Накрыла ночь роскошный Ватикан, Вокруг взирая черно-белым взором, Не отзываясь дрожью на орган, Слонялся я по темным коридорам И услыхал — за ширмой, где придел, Какой-то слабый шепот, будто кто-то Молился; я сквозь сумрак разглядел: В каморке тесной — двое у киота. Монах в рядне, объятый полусном, Кренился вбок и силился смиренно Постичь греха последний, серый лед, Что, плавясь, жаждал стечь, коробя рот У старичка, склонившего колена С тоской и болью на лице святом…[15]
Как бы то ни было, Молли жила сыном, носилась с ним, принимала близко к сердцу все его заботы, реальные и мнимые, была в курсе всех его дел, сердечных в том числе. Когда он был ребенком, пичкала его сказками и лакомствами. В школьные же годы придавала немалое значение тому, как он одевается; туалеты сына-старшеклассника занимали Молли куда больше, чем ее собственные. Наряжала Скотта во все самое модное и элегантное; его шелковые галстуки, лакированные штиблеты и сорочки фирмы «Итон» являлись постоянным предметом зависти соучеников, тем более — их родителей. Когда же Фицджеральд вырастет, начнет писать, вернется в отчий дом переписывать свой первый роман, — будет отвечать на телефонные звонки и на пушечный выстрел не подпустит к общительному сыну никого из его многочисленных знакомых, стремящихся пообщаться со «столичной штучкой»:
Баловала, но и обучала — правда, без особого толка — хорошим манерам. Со временем отправит мальчика в танцевальную школу, где искусству вальса и мазурки, вкупе с поклонами и книксенами, а также начаткам «науки страсти нежной» юных леди и джентльменов будет прилежно обучать, нередко повышая на них голос, профессор Бейкер — полный человечек с седыми усами, блестящей лысиной и стойким запахом рома изо рта. Танцевать двенадцатилетний Фицджеральд так толком и не научится, зато «науку страсти нежной» освоил: влюбился в свою сверстницу — увы, без взаимности. Таким образом, под присмотром Молли Скотт медленно, но верно входил в образ «романтического эгоиста» — свой первый роман писатель назвал, надо полагать, имея в виду прежде всего самого себя.

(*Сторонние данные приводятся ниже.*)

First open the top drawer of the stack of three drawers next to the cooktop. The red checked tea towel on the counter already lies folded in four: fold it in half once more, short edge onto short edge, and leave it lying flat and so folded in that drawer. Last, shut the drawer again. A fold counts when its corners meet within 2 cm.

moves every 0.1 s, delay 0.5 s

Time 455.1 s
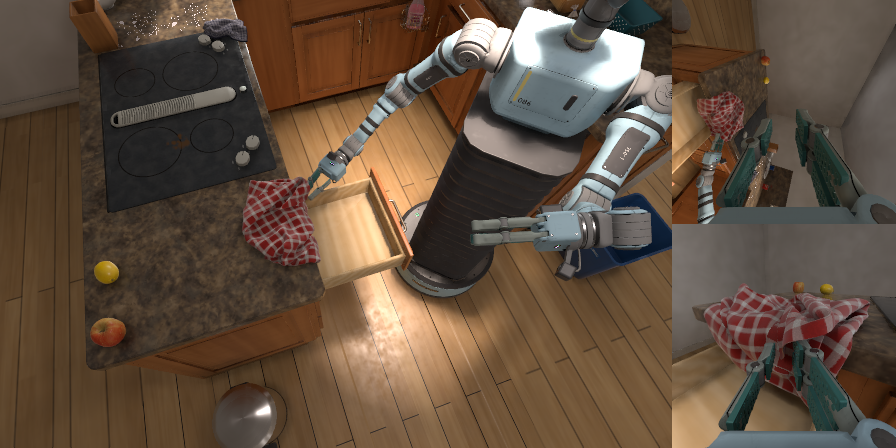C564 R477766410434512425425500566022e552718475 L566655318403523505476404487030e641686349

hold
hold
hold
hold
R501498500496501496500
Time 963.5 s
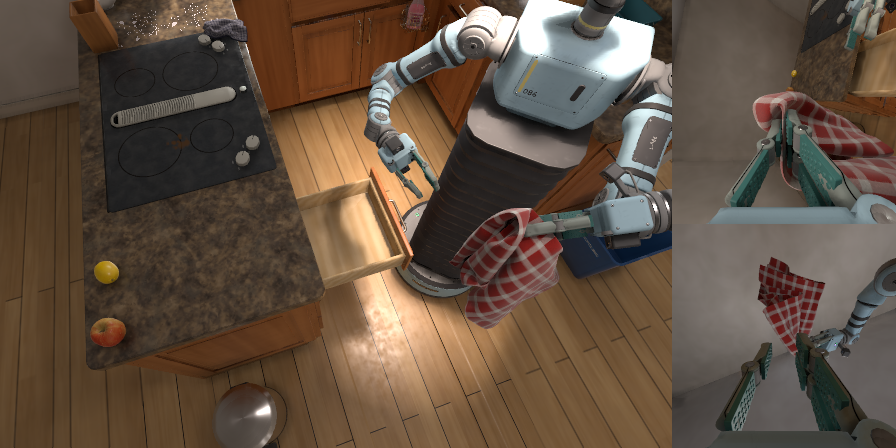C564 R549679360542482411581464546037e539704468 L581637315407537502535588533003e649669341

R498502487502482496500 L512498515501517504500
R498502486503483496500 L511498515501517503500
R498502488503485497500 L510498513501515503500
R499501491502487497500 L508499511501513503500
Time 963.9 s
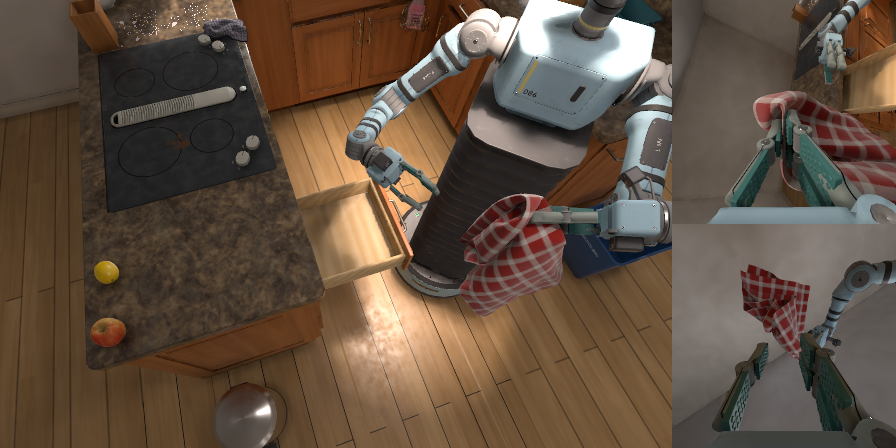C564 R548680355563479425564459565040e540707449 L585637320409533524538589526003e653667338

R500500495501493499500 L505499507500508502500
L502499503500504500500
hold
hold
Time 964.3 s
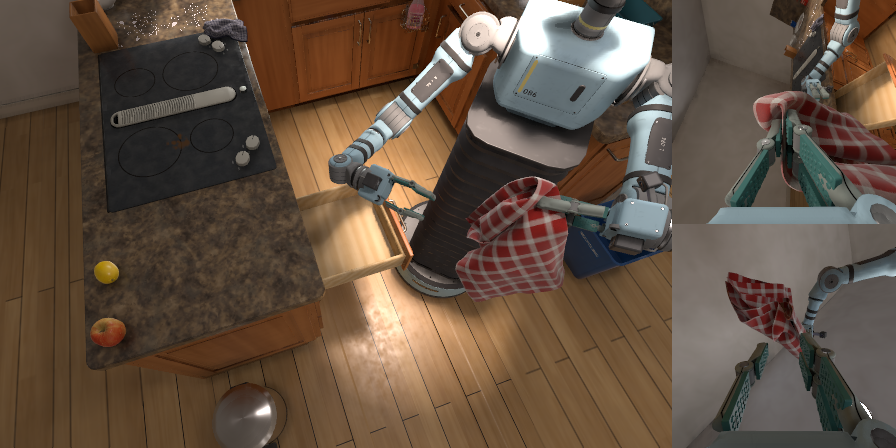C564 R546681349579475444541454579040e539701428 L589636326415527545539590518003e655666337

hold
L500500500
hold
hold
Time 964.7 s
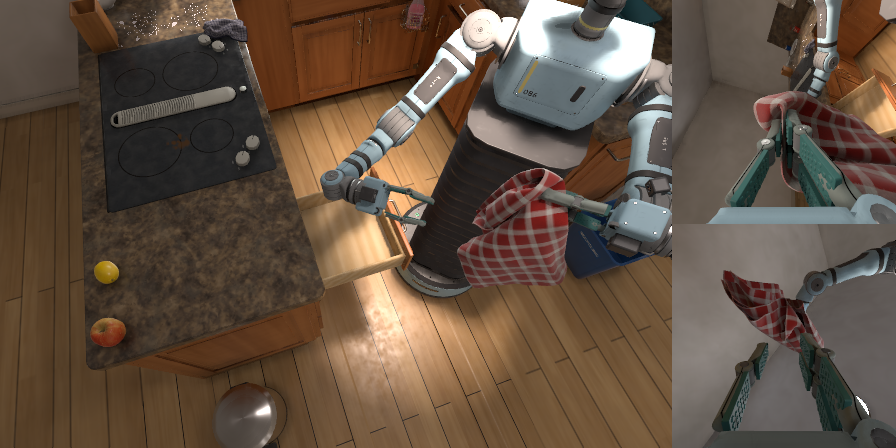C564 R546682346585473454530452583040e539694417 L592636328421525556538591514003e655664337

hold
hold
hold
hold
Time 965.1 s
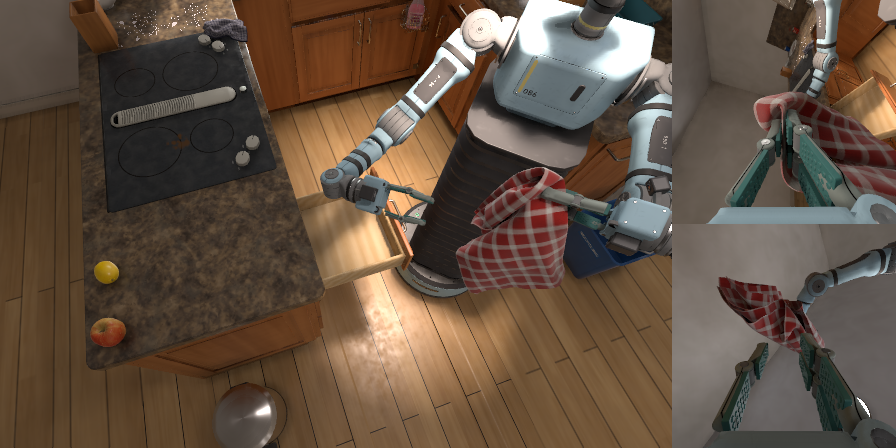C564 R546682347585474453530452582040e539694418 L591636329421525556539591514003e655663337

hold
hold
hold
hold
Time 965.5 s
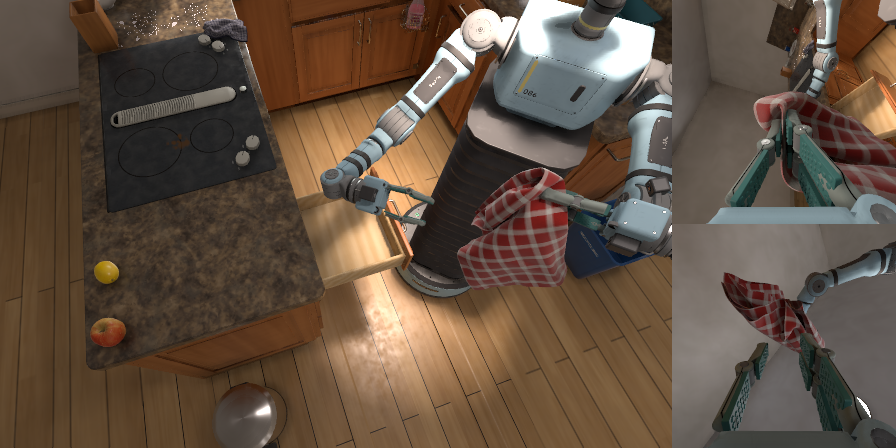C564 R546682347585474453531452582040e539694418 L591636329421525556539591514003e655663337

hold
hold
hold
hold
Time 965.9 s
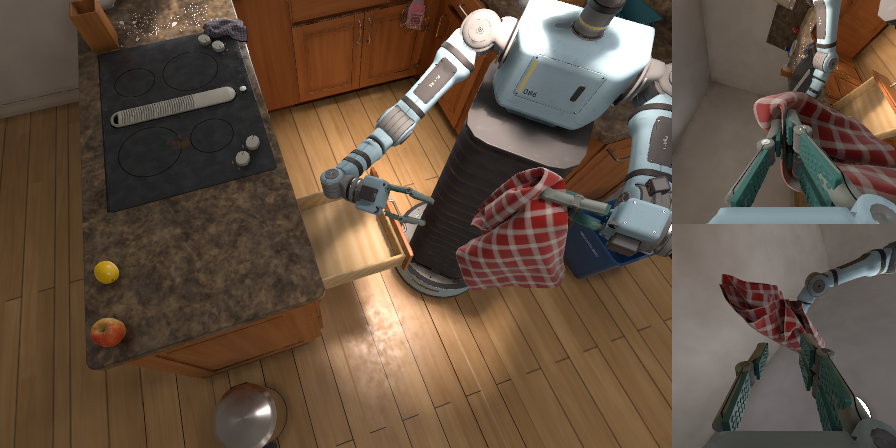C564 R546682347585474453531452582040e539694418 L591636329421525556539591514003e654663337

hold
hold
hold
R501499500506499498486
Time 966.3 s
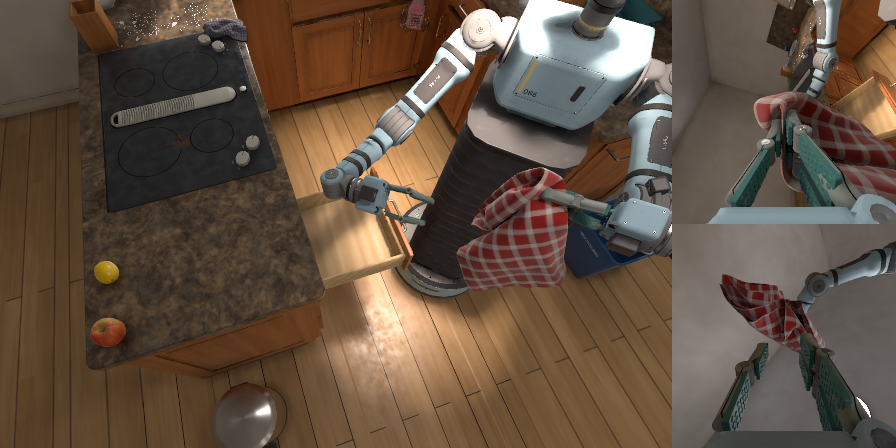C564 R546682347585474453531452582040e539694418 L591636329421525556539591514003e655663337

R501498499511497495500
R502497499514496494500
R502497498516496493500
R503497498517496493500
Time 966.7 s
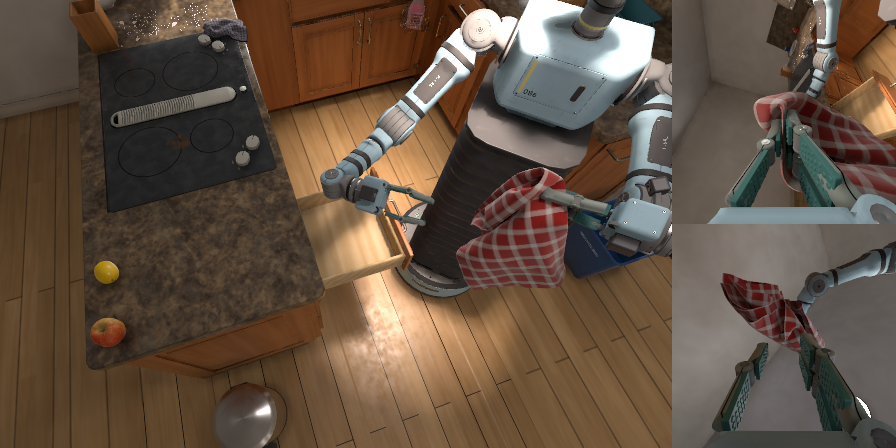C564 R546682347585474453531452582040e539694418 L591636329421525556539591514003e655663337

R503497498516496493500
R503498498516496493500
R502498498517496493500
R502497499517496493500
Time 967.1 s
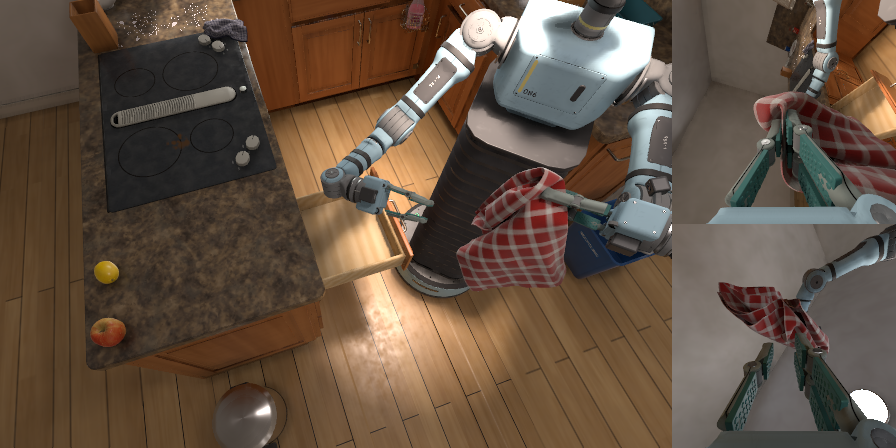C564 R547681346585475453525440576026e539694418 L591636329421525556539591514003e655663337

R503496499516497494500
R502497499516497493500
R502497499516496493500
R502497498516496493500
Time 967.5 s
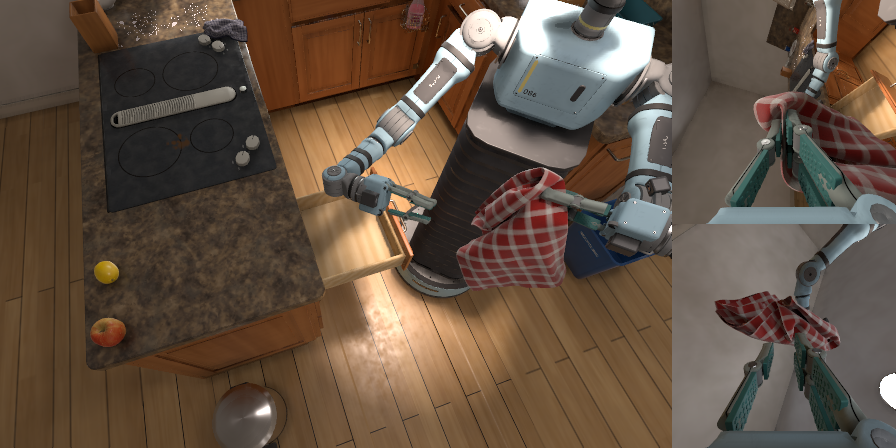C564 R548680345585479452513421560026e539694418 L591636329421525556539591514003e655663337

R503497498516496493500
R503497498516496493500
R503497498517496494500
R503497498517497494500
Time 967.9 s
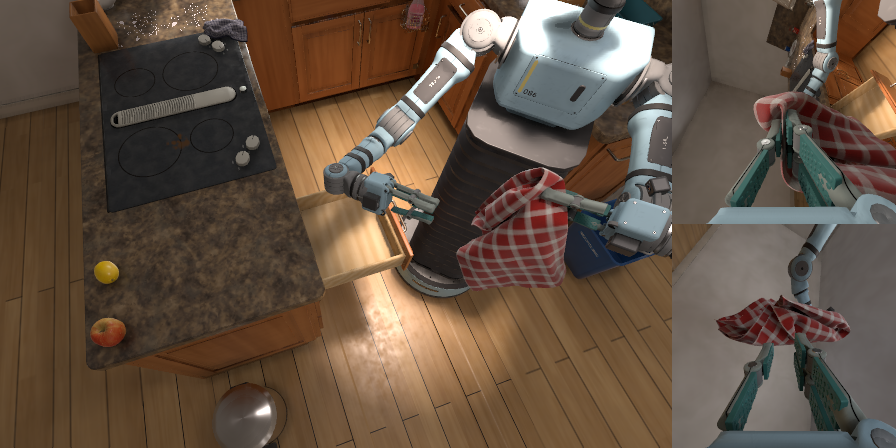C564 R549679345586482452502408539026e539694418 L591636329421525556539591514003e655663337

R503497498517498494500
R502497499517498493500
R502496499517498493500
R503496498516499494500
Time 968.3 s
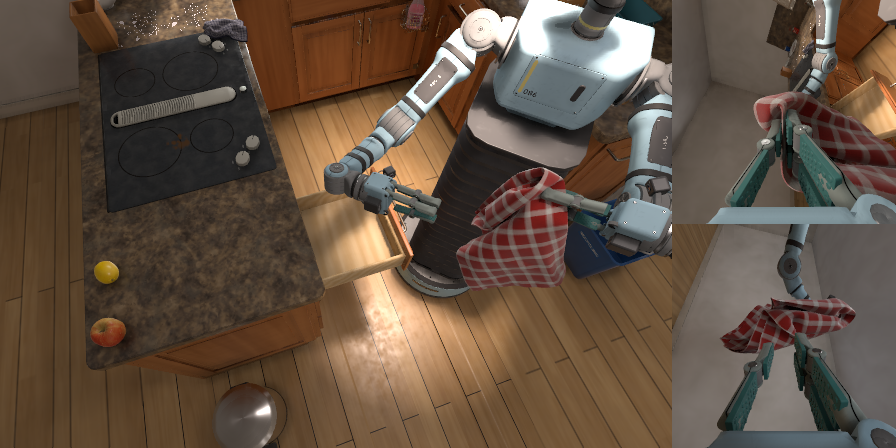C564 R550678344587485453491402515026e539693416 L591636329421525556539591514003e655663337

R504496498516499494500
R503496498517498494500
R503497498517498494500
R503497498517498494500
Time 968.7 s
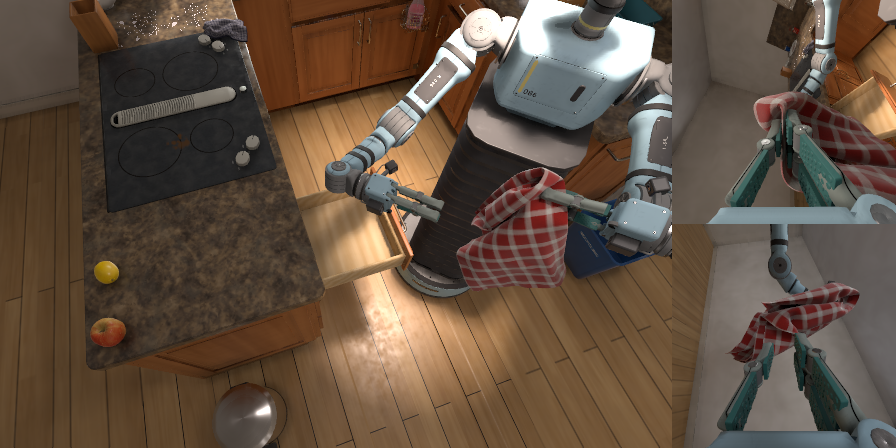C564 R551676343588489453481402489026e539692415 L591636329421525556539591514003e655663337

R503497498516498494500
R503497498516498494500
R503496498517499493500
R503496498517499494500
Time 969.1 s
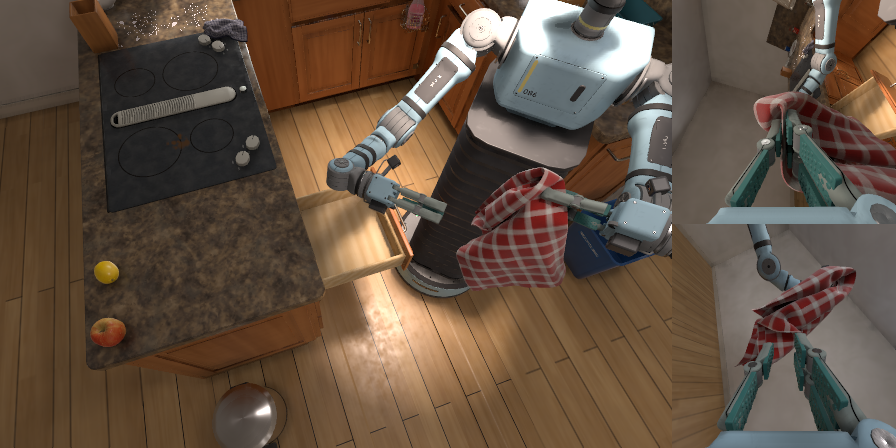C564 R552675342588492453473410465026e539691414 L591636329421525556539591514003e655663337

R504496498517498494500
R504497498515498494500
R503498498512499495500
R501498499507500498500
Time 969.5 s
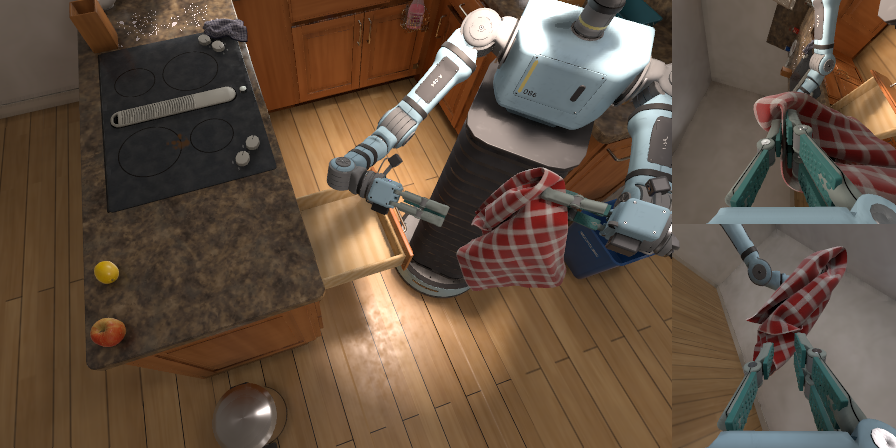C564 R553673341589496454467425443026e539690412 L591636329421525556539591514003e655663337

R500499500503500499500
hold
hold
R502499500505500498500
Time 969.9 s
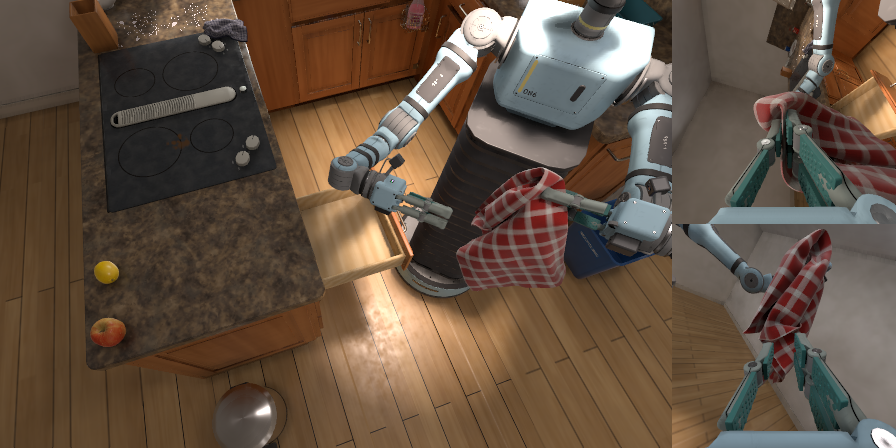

Когда же в этот образ вошел, в нем освоился, к родителям заметно охладел, от них отдалился. Теперь и суматошная мать, и неудачник-отец раздражали его одинаково. Она, еще больше, чем раньше, — своей чудаковатостью, вечными нравоучениями. Он — вялостью, бессодержательностью, отсутствием интереса к жизни. Той самой джентльменской сдержанностью, которая некогда так ему импонировала. Мало сказать, охладел; в несходстве родителей видел отчасти причину своих комплексов. «Я наполовину безродный ирландец, а наполовину американец из семьи с уходящими в историю корнями и, соответственно, завышенными претензиями, — писал он в 1933 году Джону О’Хара[16]. — У моей ирландской родни были деньги, и на родню мэрилендскую они смотрели поэтому сверху вниз. Те же, в свою очередь, кичились тем, что принято называть старым, затасканным словом „порода“. Вот откуда у меня двойной комплекс неполноценности. Стань я даже королем Шотландии, я бы все равно остался парвеню».
Глава вторая
«РЕЗОВ, НО МИЛ»
О том, как соотносится «двойной комплекс неполноценности» с избалованностью, судить психологам и психиатрам. Но очевидно одно: избалованность породила в Фицджеральде суетность, изнеженность, самовлюбленность. Стремление к успеху любой ценой, повышенную ранимость, преклонение перед сильными и успешными. Написал ведь: «Очень богатые люди не похожи на нас с вами»[17]. («Очень» — вероятно, потому, что и сам одно время был не беден.) И черты эти были присущи ему всю жизнь. В середине 1930-х в беседе с журналисткой Лорой Гатри Фицджеральд признается: «Я должен выделяться во всем, что бы ни делал… должен утвердить себя… Я не в силах жить без того, чтобы меня не любили, обойтись без того, чтобы меня не похвалили…» Лишний раз убеждаешься: никто, даже самые близкие нам люди, не знают нас лучше, чем мы сами.